Text Augment using wordnet

Parameters:
  • sentence (str) – thai sentence

  • tokenize (object) – function for tokenize word

  • max_syn_sent (int) – max number for synonyms sentence

  • postag (bool) – on part-of-speech

  • postag_corpus (str) – postag corpus name

Returns:

list of synonyms

Return type:

List[Tuple[str]]

Example:

from pythainlp.augment import WordNetAug

aug = WordNetAug()
aug.augment("เราชอบไปโรงเรียน")
# output: [('เรา', 'ชอบ', 'ไป', 'ร.ร.'),
 ('เรา', 'ชอบ', 'ไป', 'รร.'),
 ('เรา', 'ชอบ', 'ไป', 'โรงเรียน'),
 ('เรา', 'ชอบ', 'ไป', 'อาคารเรียน'),
 ('เรา', 'ชอบ', 'ไปยัง', 'ร.ร.'),
 ('เรา', 'ชอบ', 'ไปยัง', 'รร.')]
class pythainlp.augment.word2vec.Word2VecAug(model: str, tokenize: object, type: str = 'file')[source]
__init__(model: str, tokenize: object, type: str = 'file') None[source]
Parameters:
  • model (str) – path model

  • tokenize (object) – tokenize function

  • type (str) – moodel type (file, binary)

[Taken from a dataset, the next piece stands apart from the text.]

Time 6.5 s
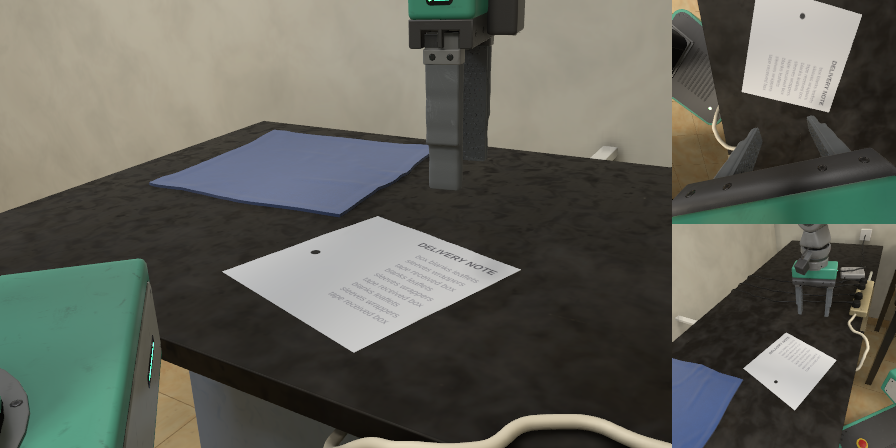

modify_sent(sent: str, p: float = 0.7) List[List[str]][source]
Parameters:
  • sent (str) – text sentence

  • p (float) – probability

Return type:

List[List[str]]

augment(sentence: str, n_sent: int = 1, p: float = 0.7) List[Tuple[str]][source]
Parameters:
  • sentence (str) – text sentence

  • n_sent (int) – max number for synonyms sentence

  • p (int) – probability

Returns:

list of synonyms

Return type:

List[Tuple[str]]

class pythainlp.augment.word2vec.Thai2fitAug[source]

Text Augment using word2vec from Thai2Fit

Thai2Fit: github.com/cstorm125/thai2fit

__init__()[source]
tokenizer(text: str) List[str][source]
Parameters:

text (str) – thai text

Return type:

List[str]

load_w2v()[source]

Load thai2fit word2vec model

augment(sentence: str, n_sent: int = 1, p: float = 0.7) List[Tuple[str]][source]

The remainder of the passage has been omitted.